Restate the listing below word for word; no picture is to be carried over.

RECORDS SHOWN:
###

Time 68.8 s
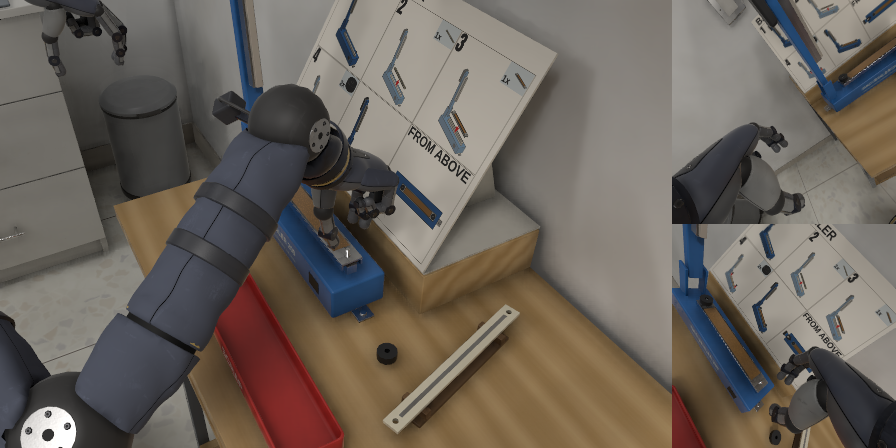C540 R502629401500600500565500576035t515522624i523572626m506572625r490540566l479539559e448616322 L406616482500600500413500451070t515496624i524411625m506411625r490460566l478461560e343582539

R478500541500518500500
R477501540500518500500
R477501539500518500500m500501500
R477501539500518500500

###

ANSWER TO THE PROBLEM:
Time 68.8 s
C540 R502629401500600500565500576035t515522624i523572626m506572625r490540566l479539559e448616322 L406616482500600500413500451070t515496624i524411625m506411625r490460566l478461560e343582539

R478500541500518500500
R477501540500518500500
R477501539500518500500m500501500
R477501539500518500500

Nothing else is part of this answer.